Dilawar Syed: Well I think if you are operating in this economy you have to respond to customers from the very get go. How many [people] have tweeted about a poor service experience; filled a Yelp review or restaurant review. You have to respond to a customer base that is on the go. And by the way you expect that from the other side, that customers will respond to you.

A lot of companies don’t get back to customers on Twitter until hours later or days later, or they still are not responding at the pace at which the consumers are expecting it. And by the way that phenomenon is even more so in emerging markets outside of North America and Western Europe, because for a lot of consumers their first digital experience is on the mobile device.

Folks are expecting to be supported on WeChat, on WhatsApp, on Facebook Messenger, so it’s changed the world in a very big way. What you have are tools that were built in the 90s for a very different era. And now we are in a place where you want short form communication, interactivity, response back on the mobile. At the very heartbeat in which you’re reaching over the customers.

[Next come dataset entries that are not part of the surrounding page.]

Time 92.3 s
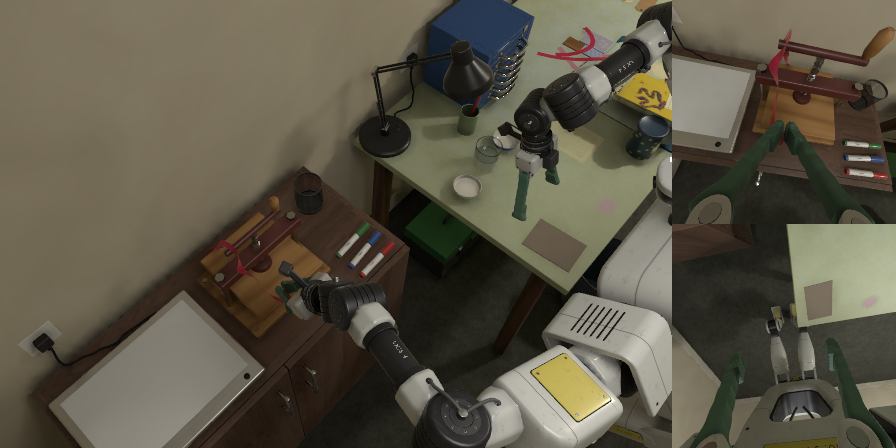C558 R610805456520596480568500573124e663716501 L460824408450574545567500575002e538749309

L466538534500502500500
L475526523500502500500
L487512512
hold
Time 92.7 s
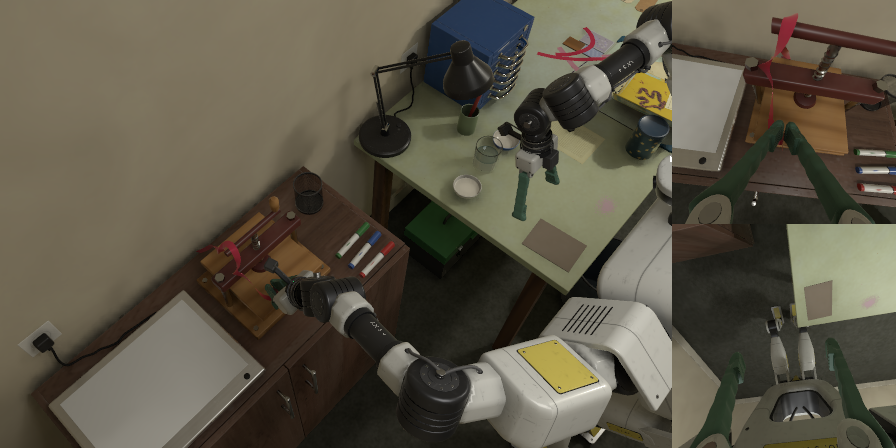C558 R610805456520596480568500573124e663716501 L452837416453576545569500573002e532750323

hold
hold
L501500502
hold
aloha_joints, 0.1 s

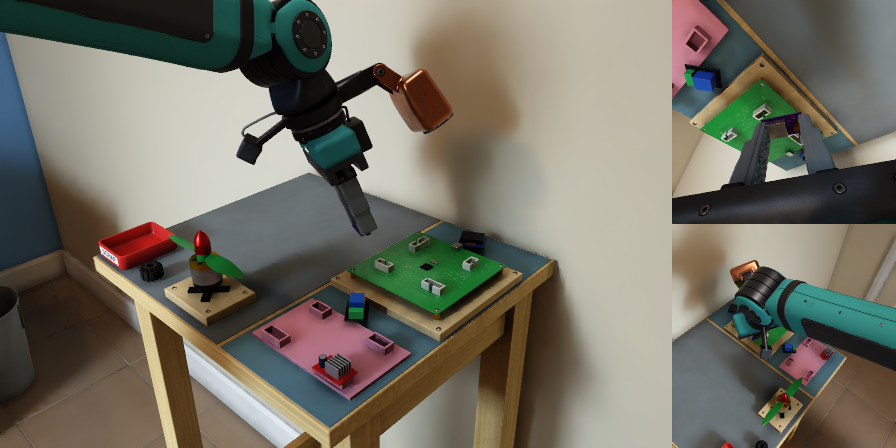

Small Business Trends: Do you feel companies are rushing to be mobile-first without having the structure and culture to be service-focused first?

Dilawar Syed: That’s a great point. You can’t say I’m going to go and make sure we are ready to respond to folks on the mobile device if you don’t have a culture that fully internalizes the ethos of service. Maybe you have hired people or have built processes and structures that are not designed to respond in an interactive manner; or have people who haven’t been trained on responding to tweets in 140 characters.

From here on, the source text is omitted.